Гачев пишет не о национальном характере, а о "национальных образах мира", что одновременно и осторожнее, и точнее. Национальные образы мира, которые по-разному проявляются в философии, быту, пище, танцах, эмоциях, схватываются не аналитически, а интуитивно. Раздел, посвященный "русскому эросу", Гачев назвал "художественными рассуждениями" (Гачев, 1995), а его специальная книга на ту же тему имеет подзаголовок ""Роман" Мысли с Жизнью" (Гачев, 1994). Такая стилистика дает автору высокую степень свободы и одновременно избавляет от упреков в неточностях и упрощениях.

Оперируя преимущественно литературными текстами, Гачев полагает, что в русской культуре больше представлена любовь, чем чувственная страсть. Здесь преобладает "поэзия неосуществленной любви " (Гачев, 1995. С. 16). Это "искусство совокупляться через слово". Влюбленные "в поддавки играют… Любовь – как взаимное истязание, страдание, и в этом – наслаждение. <…> Телесной похоти нет, зато есть похоть духа" (Там же. С. 255). Свойства русской любви он связывает с особенностями русского Космоса – земли, неба, воздуха, простора, а также с сельским укладом жизни: "Эрос – в природе, секс – в городе" (Там же. С. 266).

Читать эти заметки интересно, но скептических вопросов – насколько точно литература (и какая именно) отражает народное сознание, чувства каких социальных слоев выражают те или иные метафоры, изменяются ли они в ходе исторического развития и т. п. – лучше не задавать, чтобы не получилось по анекдоту: "он пришел и все опошлил". Метафора помогает пониманию, но объяснительной силой она не обладает и на нее не претендует.

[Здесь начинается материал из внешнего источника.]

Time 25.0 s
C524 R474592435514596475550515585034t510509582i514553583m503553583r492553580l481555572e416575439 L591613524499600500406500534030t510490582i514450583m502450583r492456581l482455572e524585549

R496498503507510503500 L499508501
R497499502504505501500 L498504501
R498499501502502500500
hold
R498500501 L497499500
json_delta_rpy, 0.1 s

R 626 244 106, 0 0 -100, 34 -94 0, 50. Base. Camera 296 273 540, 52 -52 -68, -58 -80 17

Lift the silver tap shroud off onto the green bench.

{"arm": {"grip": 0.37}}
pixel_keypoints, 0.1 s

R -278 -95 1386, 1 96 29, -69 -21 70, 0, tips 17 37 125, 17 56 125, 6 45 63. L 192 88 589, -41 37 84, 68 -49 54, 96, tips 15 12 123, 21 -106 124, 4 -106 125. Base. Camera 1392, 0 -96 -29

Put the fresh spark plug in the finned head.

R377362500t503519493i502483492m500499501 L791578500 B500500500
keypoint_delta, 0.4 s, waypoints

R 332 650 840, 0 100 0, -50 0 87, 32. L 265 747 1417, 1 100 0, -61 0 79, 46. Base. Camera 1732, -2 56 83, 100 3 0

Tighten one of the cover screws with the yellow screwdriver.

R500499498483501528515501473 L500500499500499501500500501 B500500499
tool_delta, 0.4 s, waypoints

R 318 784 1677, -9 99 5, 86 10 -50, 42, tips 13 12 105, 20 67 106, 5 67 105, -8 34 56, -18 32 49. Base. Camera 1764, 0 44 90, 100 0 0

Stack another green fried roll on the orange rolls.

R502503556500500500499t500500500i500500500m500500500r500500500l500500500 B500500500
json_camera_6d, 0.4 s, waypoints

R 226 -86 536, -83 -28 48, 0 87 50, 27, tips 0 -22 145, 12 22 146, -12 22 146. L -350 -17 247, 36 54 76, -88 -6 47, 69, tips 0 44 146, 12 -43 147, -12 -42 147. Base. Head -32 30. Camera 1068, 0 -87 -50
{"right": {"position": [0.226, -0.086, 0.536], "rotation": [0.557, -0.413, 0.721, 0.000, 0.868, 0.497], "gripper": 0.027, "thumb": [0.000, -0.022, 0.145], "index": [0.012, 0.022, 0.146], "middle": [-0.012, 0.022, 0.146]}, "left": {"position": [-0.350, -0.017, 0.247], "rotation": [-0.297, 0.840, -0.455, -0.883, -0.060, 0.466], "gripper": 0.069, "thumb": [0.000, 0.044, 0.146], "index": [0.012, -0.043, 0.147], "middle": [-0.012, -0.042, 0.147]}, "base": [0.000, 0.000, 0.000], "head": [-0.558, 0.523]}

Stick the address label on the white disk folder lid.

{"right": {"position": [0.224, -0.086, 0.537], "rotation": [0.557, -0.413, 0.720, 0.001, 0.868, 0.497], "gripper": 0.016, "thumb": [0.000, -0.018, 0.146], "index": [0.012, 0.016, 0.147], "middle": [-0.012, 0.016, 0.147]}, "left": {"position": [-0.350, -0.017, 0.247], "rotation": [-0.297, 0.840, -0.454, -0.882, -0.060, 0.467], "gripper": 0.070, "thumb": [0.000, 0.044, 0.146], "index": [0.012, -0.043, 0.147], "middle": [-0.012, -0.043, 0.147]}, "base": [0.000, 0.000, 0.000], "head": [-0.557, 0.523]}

Трансформация метафор в аналитические категории и инструменты социально-научного познания – сложная философская проблема (см. Гудков, 1994). Однако соблазн перепрыгнуть эти препятствия очень велик.

Психотипы и комплексы

В отличие от художественных размышлений, психоаналитические категории и методы претендуют на трансисторическую и кросскультурную универсальность. Благодаря тому, что психоанализ сочетает психологический подход с антропологическим (хотя в обеих дисциплинах его позиции сегодня маргинальны), он очень популярен среди филологов, культурологов и феминисток. Психоанализ придает особое значение сексуальным переживаниям, причем если общественные и гуманитарные науки объясняют сексуальную культуру свойствами социума, то психоанализ и основанная на нем психоистория идут противоположным путем, выводя свойства культуры и социума из особенностей либидо.